History of the Interface: On Automata and Astonishment

4:30 p.m. - 6:00 p.m.

With the growth of ubiquitous computing, increasingly it is the interface—rather than circuit, switch, or algorithm—that articulates the channels, networks, and discourses of the digital. Yet scientists and critics often display a misguided impulse to separate the logical and scientific core of computing from its phenomenal representation on the surface of a machine. In this talk I argue for another approach to the interface: By examining nineteenth- and twentieth-century exhibitions of computing machines and automata, I demonstrate how computers developed coextensively with lively, trans-medial visual cultures. This analysis lays the groundwork for an integrated approach to histories of digital media and screen studies.
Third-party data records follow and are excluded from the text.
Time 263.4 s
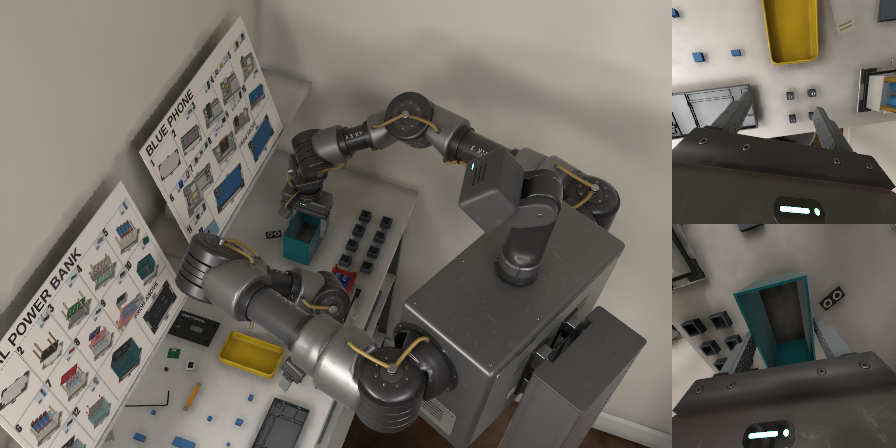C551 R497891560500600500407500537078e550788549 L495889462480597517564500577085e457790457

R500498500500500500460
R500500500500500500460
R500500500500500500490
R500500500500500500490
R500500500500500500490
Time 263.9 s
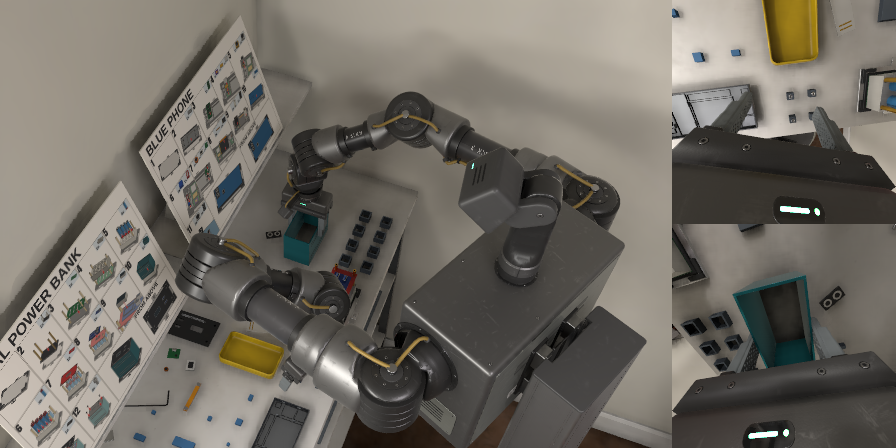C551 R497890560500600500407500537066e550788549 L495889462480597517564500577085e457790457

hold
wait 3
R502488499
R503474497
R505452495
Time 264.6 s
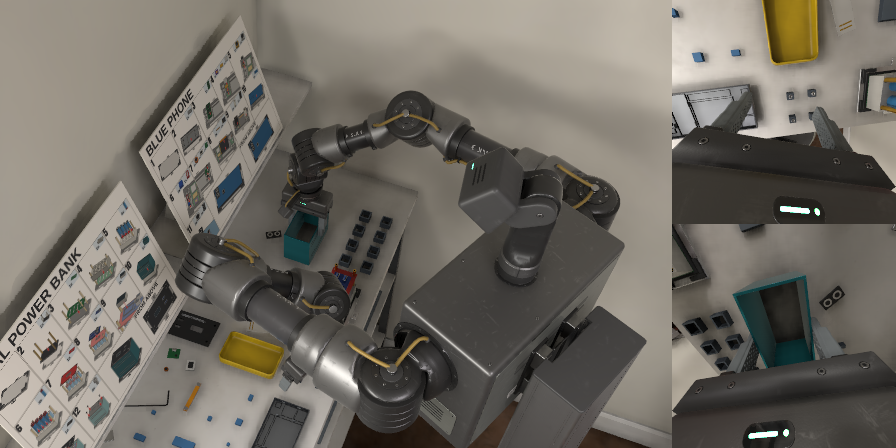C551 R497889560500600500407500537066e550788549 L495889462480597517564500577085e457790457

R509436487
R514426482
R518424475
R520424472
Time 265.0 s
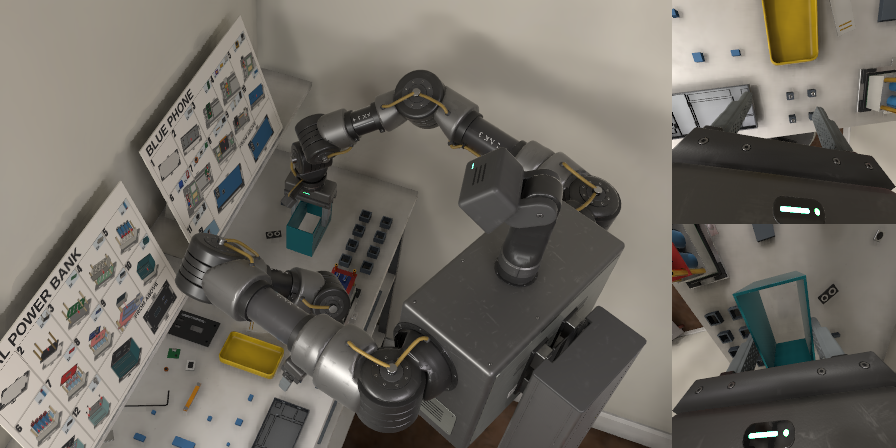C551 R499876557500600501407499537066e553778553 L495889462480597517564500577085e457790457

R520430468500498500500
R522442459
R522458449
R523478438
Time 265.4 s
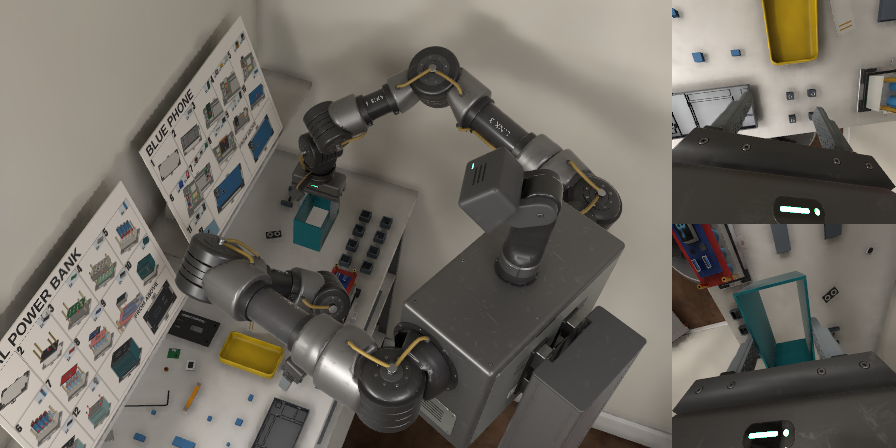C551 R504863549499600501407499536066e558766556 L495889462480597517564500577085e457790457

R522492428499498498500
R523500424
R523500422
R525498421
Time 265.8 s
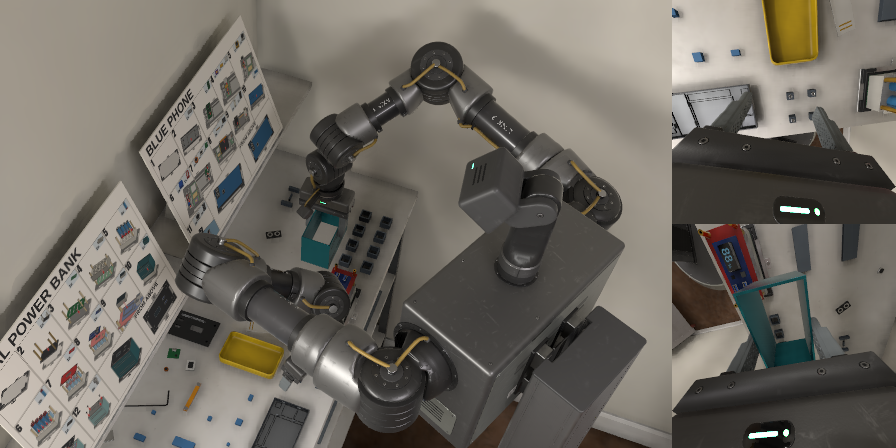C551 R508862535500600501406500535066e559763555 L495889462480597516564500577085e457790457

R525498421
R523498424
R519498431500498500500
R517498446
Bernard Dionysius Geoghegan is a media theorist and historian of technology. He works as a Wissenchaftlicher Mitarbeiter at the Institut für Kulturwissenschaft at the Humboldt-Universität zu Berlin, as part of a program funded by the German Research Foundation. In 2012 he received dual-Ph.D. (cotutelle) degree from the Fakultät Medien of Bauhaus-Universität Weimar and the Screen Cultures program of Northwestern University. His research interests include digital media, historical epistemology, visual culture studies, software studies, Kulturtechnik, and the history of electrical engineering.

This event is sponsored by the Culture & Media Department and the Dean's Office of Eugene Lang College.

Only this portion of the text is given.